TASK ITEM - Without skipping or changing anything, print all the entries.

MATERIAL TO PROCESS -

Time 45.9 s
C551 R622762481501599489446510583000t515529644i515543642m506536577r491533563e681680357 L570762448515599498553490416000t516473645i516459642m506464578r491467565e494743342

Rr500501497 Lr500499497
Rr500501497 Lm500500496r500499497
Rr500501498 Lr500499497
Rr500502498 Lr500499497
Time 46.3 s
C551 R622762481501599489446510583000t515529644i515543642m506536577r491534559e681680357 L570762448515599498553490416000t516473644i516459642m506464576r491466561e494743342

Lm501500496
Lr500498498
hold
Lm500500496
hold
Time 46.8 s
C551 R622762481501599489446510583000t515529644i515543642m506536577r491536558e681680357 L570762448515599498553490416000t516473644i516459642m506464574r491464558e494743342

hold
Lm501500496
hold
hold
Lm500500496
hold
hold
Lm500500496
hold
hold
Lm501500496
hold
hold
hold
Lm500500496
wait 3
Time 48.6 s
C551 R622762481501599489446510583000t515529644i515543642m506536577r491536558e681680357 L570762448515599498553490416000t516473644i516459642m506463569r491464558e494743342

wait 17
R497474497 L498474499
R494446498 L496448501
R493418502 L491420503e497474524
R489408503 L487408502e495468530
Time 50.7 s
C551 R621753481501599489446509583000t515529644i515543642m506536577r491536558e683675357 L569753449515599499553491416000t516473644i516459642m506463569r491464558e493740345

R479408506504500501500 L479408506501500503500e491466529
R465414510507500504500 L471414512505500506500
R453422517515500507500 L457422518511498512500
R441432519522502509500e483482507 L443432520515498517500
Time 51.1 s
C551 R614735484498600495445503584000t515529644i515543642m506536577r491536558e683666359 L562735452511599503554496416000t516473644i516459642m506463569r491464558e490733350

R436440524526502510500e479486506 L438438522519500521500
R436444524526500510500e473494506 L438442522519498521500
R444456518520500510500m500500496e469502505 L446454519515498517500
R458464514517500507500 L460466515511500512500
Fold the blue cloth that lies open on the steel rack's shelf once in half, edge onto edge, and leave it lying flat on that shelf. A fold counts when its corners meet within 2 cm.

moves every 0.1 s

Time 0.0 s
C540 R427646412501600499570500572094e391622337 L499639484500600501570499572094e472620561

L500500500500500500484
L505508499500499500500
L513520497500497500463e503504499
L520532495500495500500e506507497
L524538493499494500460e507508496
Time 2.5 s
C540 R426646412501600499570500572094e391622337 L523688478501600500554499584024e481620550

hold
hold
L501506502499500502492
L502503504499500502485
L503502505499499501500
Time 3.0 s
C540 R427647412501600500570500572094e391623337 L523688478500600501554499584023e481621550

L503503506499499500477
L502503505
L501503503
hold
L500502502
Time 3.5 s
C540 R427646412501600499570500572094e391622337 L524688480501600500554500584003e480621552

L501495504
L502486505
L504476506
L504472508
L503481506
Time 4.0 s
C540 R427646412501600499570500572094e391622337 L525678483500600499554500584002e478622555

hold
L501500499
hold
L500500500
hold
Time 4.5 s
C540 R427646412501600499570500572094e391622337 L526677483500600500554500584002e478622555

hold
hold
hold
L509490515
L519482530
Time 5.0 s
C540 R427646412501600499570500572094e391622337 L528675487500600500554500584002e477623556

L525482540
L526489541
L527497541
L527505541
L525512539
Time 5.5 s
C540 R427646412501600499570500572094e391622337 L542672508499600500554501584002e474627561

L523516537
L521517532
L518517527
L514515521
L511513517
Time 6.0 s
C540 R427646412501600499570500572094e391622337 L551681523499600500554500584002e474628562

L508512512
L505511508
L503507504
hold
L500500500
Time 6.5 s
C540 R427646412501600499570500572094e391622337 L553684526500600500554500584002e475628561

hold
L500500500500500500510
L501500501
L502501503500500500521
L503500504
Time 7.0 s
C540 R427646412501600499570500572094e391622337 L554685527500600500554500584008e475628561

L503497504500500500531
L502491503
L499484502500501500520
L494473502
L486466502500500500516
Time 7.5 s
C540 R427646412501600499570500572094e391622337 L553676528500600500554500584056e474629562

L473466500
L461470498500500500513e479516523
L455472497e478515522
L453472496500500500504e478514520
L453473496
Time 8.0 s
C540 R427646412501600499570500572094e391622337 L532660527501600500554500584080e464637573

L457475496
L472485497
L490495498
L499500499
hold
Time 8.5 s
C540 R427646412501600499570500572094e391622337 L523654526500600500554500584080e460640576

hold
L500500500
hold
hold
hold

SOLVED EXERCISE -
Time 45.9 s
C551 R622762481501599489446510583000t515529644i515543642m506536577r491533563e681680357 L570762448515599498553490416000t516473645i516459642m506464578r491467565e494743342

Rr500501497 Lr500499497
Rr500501497 Lm500500496r500499497
Rr500501498 Lr500499497
Rr500502498 Lr500499497
Time 46.3 s
C551 R622762481501599489446510583000t515529644i515543642m506536577r491534559e681680357 L570762448515599498553490416000t516473644i516459642m506464576r491466561e494743342

Lm501500496
Lr500498498
hold
Lm500500496
hold
Time 46.8 s
C551 R622762481501599489446510583000t515529644i515543642m506536577r491536558e681680357 L570762448515599498553490416000t516473644i516459642m506464574r491464558e494743342

hold
Lm501500496
hold
hold
Lm500500496
hold
hold
Lm500500496
hold
hold
Lm501500496
hold
hold
hold
Lm500500496
wait 3
Time 48.6 s
C551 R622762481501599489446510583000t515529644i515543642m506536577r491536558e681680357 L570762448515599498553490416000t516473644i516459642m506463569r491464558e494743342

wait 17
R497474497 L498474499
R494446498 L496448501
R493418502 L491420503e497474524
R489408503 L487408502e495468530
Time 50.7 s
C551 R621753481501599489446509583000t515529644i515543642m506536577r491536558e683675357 L569753449515599499553491416000t516473644i516459642m506463569r491464558e493740345

R479408506504500501500 L479408506501500503500e491466529
R465414510507500504500 L471414512505500506500
R453422517515500507500 L457422518511498512500
R441432519522502509500e483482507 L443432520515498517500
Time 51.1 s
C551 R614735484498600495445503584000t515529644i515543642m506536577r491536558e683666359 L562735452511599503554496416000t516473644i516459642m506463569r491464558e490733350

R436440524526502510500e479486506 L438438522519500521500
R436444524526500510500e473494506 L438442522519498521500
R444456518520500510500m500500496e469502505 L446454519515498517500
R458464514517500507500 L460466515511500512500
Fold the blue cloth that lies open on the steel rack's shelf once in half, edge onto edge, and leave it lying flat on that shelf. A fold counts when its corners meet within 2 cm.

moves every 0.1 s

Time 0.0 s
C540 R427646412501600499570500572094e391622337 L499639484500600501570499572094e472620561

L500500500500500500484
L505508499500499500500
L513520497500497500463e503504499
L520532495500495500500e506507497
L524538493499494500460e507508496
Time 2.5 s
C540 R426646412501600499570500572094e391622337 L523688478501600500554499584024e481620550

hold
hold
L501506502499500502492
L502503504499500502485
L503502505499499501500
Time 3.0 s
C540 R427647412501600500570500572094e391623337 L523688478500600501554499584023e481621550

L503503506499499500477
L502503505
L501503503
hold
L500502502
Time 3.5 s
C540 R427646412501600499570500572094e391622337 L524688480501600500554500584003e480621552

L501495504
L502486505
L504476506
L504472508
L503481506
Time 4.0 s
C540 R427646412501600499570500572094e391622337 L525678483500600499554500584002e478622555

hold
L501500499
hold
L500500500
hold
Time 4.5 s
C540 R427646412501600499570500572094e391622337 L526677483500600500554500584002e478622555

hold
hold
hold
L509490515
L519482530
Time 5.0 s
C540 R427646412501600499570500572094e391622337 L528675487500600500554500584002e477623556

L525482540
L526489541
L527497541
L527505541
L525512539
Time 5.5 s
C540 R427646412501600499570500572094e391622337 L542672508499600500554501584002e474627561

L523516537
L521517532
L518517527
L514515521
L511513517
Time 6.0 s
C540 R427646412501600499570500572094e391622337 L551681523499600500554500584002e474628562

L508512512
L505511508
L503507504
hold
L500500500
Time 6.5 s
C540 R427646412501600499570500572094e391622337 L553684526500600500554500584002e475628561

hold
L500500500500500500510
L501500501
L502501503500500500521
L503500504
Time 7.0 s
C540 R427646412501600499570500572094e391622337 L554685527500600500554500584008e475628561

L503497504500500500531
L502491503
L499484502500501500520
L494473502
L486466502500500500516
Time 7.5 s
C540 R427646412501600499570500572094e391622337 L553676528500600500554500584056e474629562

L473466500
L461470498500500500513e479516523
L455472497e478515522
L453472496500500500504e478514520
L453473496
Time 8.0 s
C540 R427646412501600499570500572094e391622337 L532660527501600500554500584080e464637573

L457475496
L472485497
L490495498
L499500499
hold
Time 8.5 s
C540 R427646412501600499570500572094e391622337 L523654526500600500554500584080e460640576

hold
L500500500
hold
hold
hold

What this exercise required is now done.